After populating domains and running a cycle, querying a single ME looks like:
$ python3 -m me_system.me_trigger me 22
ME #22 — Domain 2 / Aspect 1 (Observe)
───────────────────────────────────────
Formula: h₂₁ = Σ(α_i · S_i)
Score: 0.74
Parameters: critical_temperature = 185°C
tolerance_range = ±0.3mm
Connections: → ME #11 (0.62)
→ ME #33 (0.48)
→ ME #07 (0.39)
Last cycle: 2026-04-15 22:34:12
Sources: 3 documents
Network overview:
$ python3 -m me_system.me_trigger network
ME-System Network
────────────────
Total ME: 94 (84 core + 10 cross-sectional)
Connections: 4371 weighted
Mean score: 0.286
Clusters: 13
Hub node: ME #01 (Metasystem)
Density: 42.3%
- Python ≥ 3.10 (no external dependencies)
- SQLite (part of Python standard library)
- No GPU. No cloud. No internet connection.
Tested on: Raspberry Pi (ARM), Linux x86, macOS.
my-project/
├── me_state.db (auto-created database)
├── txt_extracted/ (source texts as .txt)
├── analysen/ (analysis files)
└── logs/ (log files)
| File | Purpose |
|---|---|
__init__.py |
Package marker |
me_config.py |
Project configuration, path resolution |
me_constants.py |
Domains + aspects (edit per project) |
me_core.py |
Database + ME core logic |
me_network.py |
Weighted connections between ME |
me_trigger.py |
Query interface + cycle control |
me_cycle.py |
72-step cycle engine (precession-based time tick) |
me_refiner.py |
Keyword Miner — parameter extraction from texts |
me_query.py |
Knowledge gap search |
me_explorer.py |
Autonomous explorer daemon |
me_daemon.py |
Autonomous cycle daemon |
1. No hallucinations — Every output is based on real source documents. No guessing, no inventing.
2. Runs on a Raspberry Pi — ~200 MB RAM. No GPU. No cloud. 24/7.
3. Platform-independent — Linux, macOS, Windows. Python 3 + SQLite. Done.
4. Domain-agnostic — One framework for any knowledge domain. One domain set per project.
5. No black box — Every formula, every connection, every score is traceable and editable.

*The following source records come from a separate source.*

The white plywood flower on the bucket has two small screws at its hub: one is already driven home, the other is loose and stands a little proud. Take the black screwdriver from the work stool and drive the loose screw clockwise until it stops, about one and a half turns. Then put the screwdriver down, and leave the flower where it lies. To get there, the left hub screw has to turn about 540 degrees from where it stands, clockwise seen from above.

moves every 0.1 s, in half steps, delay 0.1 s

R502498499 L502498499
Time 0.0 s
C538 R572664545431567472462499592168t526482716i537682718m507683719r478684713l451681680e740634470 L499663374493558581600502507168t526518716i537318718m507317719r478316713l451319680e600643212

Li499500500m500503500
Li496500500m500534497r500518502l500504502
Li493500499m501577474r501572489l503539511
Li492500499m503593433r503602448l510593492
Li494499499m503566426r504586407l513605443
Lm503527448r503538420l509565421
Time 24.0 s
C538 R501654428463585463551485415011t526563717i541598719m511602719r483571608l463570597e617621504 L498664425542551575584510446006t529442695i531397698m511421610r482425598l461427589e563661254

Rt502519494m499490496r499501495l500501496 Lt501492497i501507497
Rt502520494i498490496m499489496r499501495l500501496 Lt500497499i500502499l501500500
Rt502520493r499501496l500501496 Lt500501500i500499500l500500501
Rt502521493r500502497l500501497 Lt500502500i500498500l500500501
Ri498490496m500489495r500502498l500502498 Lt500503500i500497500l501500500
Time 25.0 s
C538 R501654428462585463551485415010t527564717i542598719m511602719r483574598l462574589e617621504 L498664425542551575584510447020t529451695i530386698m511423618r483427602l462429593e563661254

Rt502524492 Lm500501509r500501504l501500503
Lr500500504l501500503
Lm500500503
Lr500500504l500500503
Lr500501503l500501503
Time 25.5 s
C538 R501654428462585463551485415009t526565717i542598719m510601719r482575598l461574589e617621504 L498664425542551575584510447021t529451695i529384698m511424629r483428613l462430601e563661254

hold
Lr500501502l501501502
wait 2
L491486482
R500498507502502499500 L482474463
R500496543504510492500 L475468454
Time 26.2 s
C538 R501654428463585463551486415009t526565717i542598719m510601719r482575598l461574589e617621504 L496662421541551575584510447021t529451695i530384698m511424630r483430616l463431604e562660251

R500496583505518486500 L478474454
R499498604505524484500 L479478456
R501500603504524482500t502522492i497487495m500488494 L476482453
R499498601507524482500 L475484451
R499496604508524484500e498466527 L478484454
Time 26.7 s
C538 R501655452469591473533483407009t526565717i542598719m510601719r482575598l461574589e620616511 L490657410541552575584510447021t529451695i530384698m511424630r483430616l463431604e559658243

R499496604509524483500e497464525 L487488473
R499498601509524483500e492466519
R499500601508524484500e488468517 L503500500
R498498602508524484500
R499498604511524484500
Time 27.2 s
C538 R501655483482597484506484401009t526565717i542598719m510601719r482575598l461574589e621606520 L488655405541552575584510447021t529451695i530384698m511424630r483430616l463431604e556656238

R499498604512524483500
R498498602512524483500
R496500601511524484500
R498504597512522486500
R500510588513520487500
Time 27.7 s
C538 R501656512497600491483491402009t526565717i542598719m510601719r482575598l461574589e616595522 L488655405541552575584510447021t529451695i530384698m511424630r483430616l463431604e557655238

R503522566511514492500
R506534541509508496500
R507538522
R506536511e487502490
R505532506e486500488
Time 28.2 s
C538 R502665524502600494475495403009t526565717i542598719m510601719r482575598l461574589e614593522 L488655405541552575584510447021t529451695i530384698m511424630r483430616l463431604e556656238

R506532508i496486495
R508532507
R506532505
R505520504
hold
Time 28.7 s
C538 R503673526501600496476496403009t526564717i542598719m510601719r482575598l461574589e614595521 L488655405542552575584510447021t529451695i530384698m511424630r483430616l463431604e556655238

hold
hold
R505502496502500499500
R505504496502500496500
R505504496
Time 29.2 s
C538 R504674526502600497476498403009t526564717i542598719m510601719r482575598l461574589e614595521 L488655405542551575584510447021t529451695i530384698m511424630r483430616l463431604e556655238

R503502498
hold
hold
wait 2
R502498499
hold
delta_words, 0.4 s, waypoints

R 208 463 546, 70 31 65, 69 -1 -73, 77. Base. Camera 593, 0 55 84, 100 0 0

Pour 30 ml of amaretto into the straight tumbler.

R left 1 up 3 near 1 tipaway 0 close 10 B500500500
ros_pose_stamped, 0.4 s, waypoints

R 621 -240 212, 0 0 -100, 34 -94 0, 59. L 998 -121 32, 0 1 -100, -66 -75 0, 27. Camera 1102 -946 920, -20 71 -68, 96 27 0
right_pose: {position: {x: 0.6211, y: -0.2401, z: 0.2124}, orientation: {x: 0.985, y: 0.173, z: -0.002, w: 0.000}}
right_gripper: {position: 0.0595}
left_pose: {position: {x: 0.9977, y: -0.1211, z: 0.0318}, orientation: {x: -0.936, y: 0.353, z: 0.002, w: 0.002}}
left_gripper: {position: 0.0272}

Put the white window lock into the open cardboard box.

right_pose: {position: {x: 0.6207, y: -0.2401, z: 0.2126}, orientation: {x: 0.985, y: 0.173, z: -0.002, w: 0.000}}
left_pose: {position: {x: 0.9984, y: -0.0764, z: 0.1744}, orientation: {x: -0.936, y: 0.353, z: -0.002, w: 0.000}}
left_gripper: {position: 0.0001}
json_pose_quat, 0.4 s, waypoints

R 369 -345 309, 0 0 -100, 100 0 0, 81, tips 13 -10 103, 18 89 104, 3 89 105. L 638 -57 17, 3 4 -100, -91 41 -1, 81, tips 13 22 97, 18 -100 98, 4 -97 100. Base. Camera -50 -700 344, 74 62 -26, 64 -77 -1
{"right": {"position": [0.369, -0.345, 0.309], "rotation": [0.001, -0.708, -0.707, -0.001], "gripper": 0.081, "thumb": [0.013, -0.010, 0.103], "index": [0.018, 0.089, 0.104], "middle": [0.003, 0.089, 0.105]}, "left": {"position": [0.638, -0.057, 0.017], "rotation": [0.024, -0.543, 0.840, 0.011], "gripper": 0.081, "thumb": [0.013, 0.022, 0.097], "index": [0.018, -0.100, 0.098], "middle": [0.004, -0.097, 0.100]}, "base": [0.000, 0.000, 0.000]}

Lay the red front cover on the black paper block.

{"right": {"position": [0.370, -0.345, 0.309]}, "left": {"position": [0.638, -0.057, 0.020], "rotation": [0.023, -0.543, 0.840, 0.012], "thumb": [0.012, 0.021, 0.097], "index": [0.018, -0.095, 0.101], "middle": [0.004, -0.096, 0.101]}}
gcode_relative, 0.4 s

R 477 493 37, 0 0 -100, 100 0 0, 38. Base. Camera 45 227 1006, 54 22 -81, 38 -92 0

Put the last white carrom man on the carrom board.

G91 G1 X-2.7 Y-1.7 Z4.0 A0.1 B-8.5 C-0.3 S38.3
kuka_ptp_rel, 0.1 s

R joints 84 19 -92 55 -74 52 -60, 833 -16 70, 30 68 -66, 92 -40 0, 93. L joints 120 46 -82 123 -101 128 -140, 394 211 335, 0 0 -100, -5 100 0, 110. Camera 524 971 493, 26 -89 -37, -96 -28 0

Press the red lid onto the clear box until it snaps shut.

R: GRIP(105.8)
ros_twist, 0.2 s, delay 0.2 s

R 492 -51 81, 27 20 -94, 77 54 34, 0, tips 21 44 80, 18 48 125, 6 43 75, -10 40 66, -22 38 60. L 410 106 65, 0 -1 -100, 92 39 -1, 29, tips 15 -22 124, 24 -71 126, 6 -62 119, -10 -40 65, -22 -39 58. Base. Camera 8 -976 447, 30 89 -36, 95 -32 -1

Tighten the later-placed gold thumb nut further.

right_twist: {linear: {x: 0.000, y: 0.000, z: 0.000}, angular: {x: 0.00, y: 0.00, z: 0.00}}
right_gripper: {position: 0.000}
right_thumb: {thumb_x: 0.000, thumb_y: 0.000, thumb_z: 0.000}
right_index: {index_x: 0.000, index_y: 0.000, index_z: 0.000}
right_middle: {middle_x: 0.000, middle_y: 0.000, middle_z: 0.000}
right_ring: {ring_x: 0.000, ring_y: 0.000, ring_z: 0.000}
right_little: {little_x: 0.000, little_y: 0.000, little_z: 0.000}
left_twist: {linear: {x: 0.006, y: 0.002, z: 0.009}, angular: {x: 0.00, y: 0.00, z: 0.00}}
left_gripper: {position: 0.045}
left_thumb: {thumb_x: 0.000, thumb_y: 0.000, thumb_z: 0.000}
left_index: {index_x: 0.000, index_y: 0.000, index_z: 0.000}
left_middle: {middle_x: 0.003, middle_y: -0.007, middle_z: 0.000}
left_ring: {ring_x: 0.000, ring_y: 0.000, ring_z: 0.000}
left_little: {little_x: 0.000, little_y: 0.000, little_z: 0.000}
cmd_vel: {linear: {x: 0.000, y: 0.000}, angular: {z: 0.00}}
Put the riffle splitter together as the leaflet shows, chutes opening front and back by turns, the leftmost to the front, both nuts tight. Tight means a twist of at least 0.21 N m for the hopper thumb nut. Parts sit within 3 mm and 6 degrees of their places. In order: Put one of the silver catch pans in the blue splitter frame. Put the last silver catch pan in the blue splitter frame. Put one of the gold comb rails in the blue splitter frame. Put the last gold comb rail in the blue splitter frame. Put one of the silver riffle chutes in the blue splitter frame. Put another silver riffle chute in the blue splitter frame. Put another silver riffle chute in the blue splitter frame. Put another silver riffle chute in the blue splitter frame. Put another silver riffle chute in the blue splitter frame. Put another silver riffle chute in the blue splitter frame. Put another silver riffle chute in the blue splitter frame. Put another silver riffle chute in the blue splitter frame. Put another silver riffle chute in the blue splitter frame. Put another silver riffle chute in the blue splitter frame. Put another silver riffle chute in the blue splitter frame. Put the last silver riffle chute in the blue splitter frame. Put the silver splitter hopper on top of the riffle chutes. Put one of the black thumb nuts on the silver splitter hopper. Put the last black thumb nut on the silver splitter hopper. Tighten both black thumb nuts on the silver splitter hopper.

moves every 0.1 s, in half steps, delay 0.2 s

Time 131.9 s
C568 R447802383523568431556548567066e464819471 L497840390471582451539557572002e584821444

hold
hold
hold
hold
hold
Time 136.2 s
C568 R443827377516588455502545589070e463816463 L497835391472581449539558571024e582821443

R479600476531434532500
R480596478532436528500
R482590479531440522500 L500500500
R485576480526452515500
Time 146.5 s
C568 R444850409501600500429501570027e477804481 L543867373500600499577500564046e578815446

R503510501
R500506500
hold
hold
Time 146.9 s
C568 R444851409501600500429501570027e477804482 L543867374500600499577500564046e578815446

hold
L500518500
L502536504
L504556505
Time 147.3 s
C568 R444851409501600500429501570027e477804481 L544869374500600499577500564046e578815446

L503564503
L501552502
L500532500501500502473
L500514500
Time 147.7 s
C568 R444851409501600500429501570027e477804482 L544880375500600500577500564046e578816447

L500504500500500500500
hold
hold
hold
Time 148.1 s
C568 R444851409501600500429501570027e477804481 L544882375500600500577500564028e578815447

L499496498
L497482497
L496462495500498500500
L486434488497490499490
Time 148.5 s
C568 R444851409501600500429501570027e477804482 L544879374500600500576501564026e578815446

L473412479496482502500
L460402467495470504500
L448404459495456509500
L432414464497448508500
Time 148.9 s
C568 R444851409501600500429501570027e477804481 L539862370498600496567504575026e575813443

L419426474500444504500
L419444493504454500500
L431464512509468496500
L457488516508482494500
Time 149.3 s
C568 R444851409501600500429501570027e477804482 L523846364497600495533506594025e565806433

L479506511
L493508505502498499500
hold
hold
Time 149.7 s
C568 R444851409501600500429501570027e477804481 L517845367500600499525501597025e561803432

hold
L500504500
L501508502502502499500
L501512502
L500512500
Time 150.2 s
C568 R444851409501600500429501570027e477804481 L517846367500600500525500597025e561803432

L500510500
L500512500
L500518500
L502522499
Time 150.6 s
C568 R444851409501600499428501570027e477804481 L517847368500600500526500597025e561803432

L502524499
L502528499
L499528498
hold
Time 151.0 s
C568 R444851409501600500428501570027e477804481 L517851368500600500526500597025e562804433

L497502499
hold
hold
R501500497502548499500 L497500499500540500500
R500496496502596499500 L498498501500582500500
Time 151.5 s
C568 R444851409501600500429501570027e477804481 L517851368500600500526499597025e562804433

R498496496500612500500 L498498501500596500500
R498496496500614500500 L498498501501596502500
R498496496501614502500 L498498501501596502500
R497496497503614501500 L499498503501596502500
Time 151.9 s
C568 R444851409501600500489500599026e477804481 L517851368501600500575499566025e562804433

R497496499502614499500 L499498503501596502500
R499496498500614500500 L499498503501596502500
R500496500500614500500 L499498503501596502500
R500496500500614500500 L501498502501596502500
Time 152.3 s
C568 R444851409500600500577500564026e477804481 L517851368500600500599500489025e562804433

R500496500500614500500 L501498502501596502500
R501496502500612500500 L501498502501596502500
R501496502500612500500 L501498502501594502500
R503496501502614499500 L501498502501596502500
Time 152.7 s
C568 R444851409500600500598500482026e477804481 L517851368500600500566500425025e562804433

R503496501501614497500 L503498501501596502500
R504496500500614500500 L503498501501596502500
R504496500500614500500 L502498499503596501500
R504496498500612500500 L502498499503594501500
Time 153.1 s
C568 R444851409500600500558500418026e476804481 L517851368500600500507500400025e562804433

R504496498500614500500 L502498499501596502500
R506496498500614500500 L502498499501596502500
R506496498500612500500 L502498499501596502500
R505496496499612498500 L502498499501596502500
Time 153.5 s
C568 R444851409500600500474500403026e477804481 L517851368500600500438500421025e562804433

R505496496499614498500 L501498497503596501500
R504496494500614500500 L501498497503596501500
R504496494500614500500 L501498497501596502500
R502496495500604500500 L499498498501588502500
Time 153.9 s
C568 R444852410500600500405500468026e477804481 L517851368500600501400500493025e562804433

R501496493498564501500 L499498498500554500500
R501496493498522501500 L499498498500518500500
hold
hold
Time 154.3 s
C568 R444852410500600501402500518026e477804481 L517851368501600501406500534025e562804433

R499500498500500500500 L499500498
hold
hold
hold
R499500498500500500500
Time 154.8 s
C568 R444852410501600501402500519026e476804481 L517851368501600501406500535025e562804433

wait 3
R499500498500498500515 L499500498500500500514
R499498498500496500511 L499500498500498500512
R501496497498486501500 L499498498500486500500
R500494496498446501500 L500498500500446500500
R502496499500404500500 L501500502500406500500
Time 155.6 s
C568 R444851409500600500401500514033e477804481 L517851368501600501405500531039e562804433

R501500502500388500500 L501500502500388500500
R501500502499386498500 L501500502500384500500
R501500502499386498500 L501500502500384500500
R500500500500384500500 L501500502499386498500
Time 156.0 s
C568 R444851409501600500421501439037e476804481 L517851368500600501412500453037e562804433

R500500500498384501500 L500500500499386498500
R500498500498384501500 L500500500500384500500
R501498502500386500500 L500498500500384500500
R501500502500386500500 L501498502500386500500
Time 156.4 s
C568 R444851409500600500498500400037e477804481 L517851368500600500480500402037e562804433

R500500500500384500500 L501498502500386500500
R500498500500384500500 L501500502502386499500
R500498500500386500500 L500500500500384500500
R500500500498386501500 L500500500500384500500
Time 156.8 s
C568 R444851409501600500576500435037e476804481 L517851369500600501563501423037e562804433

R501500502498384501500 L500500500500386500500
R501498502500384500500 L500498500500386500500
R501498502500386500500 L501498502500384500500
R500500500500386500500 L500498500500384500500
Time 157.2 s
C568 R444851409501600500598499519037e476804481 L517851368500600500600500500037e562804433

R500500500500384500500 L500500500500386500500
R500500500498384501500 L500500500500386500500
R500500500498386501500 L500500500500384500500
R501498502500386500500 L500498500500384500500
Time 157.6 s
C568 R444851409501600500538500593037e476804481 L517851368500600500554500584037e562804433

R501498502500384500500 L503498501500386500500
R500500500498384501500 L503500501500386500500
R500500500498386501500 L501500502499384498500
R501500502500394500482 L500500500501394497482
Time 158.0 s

6. Scales linearly — More domains = more ME. The code stays the same.
7. Fully reproducible — Same input always produces the same output.
GNU General Public License v3.0
This program is free software: you can redistribute it and/or modify it under the terms of the GNU General Public License as published by the Free Software Foundation, either version 3 of the License, or (at your option) any later version.
All derivatives and modified versions must also be published under GPL v3.